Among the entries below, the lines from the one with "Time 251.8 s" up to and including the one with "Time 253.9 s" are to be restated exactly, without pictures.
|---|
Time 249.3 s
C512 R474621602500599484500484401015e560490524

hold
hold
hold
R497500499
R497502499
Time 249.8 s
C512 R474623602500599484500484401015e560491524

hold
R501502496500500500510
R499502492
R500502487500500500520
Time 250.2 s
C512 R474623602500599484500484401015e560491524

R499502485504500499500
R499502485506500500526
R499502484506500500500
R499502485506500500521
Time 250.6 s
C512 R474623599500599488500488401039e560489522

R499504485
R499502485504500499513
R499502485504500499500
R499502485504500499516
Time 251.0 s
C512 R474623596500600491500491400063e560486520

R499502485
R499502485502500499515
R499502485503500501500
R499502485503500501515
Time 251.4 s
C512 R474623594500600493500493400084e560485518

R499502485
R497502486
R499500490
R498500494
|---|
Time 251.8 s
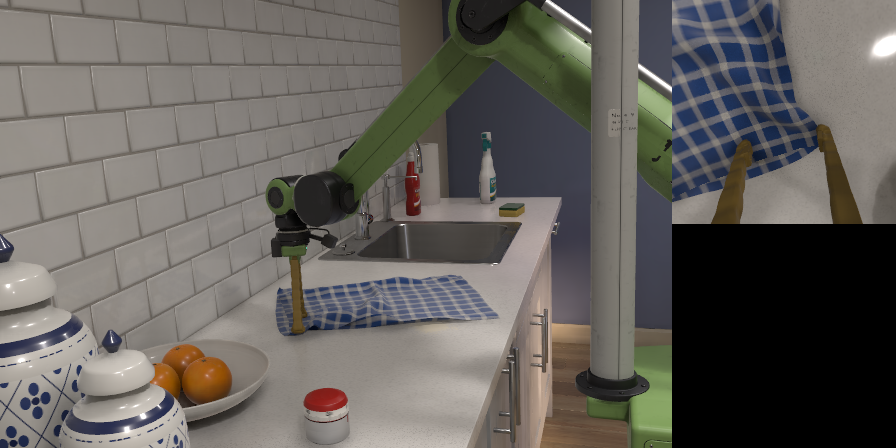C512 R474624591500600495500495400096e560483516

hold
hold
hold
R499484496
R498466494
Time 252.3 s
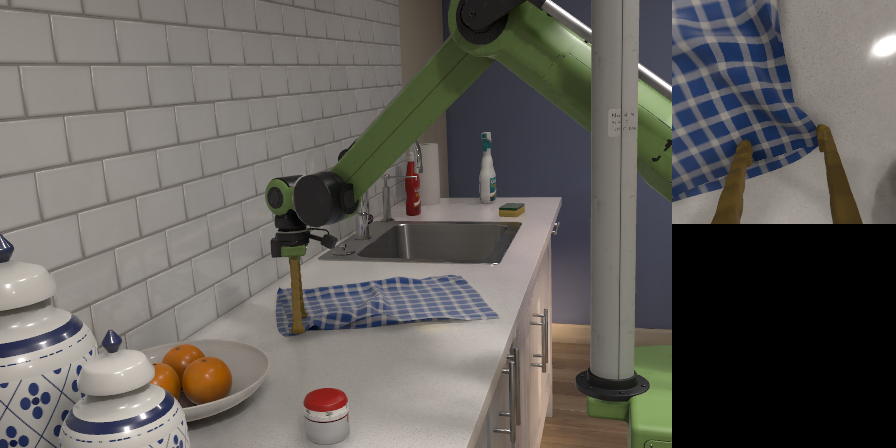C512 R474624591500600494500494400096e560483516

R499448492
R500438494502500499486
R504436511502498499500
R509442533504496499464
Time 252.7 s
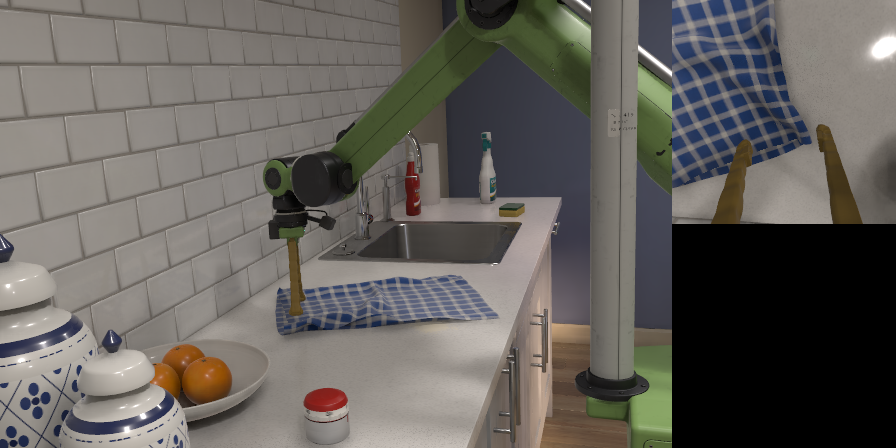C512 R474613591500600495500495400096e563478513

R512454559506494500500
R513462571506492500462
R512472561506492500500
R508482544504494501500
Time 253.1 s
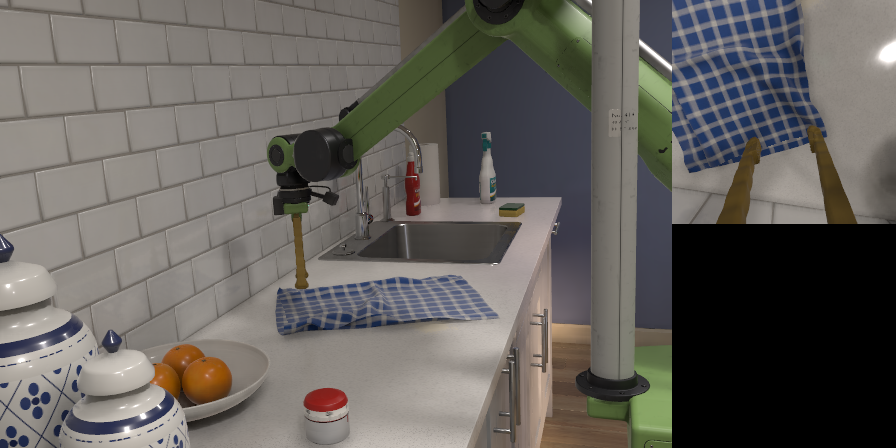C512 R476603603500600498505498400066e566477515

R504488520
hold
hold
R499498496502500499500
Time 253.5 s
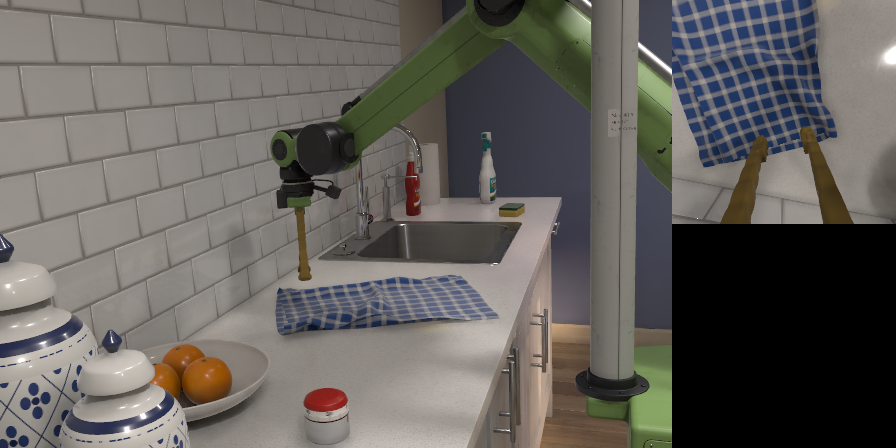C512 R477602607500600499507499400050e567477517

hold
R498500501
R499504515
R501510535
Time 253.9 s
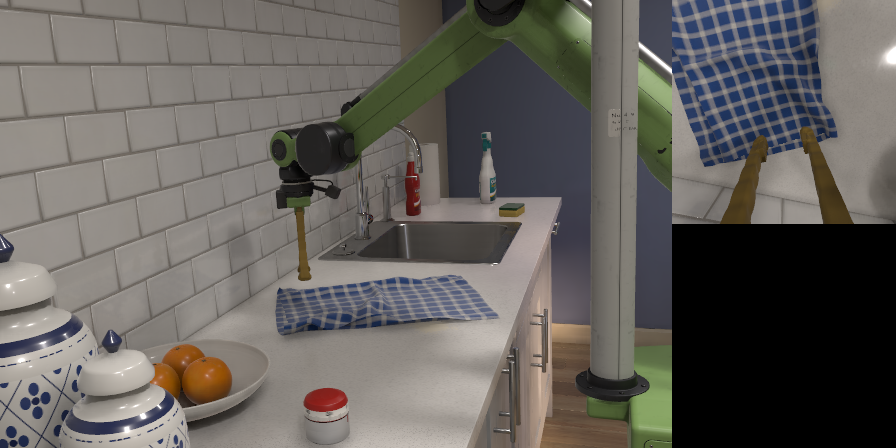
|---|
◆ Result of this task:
Time 251.8 s
C512 R474624591500600495500495400096e560483516

hold
hold
hold
R499484496
R498466494
Time 252.3 s
C512 R474624591500600494500494400096e560483516

R499448492
R500438494502500499486
R504436511502498499500
R509442533504496499464
Time 252.7 s
C512 R474613591500600495500495400096e563478513

R512454559506494500500
R513462571506492500462
R512472561506492500500
R508482544504494501500
Time 253.1 s
C512 R476603603500600498505498400066e566477515

R504488520
hold
hold
R499498496502500499500
Time 253.5 s
C512 R477602607500600499507499400050e567477517

hold
R498500501
R499504515
R501510535
Time 253.9 s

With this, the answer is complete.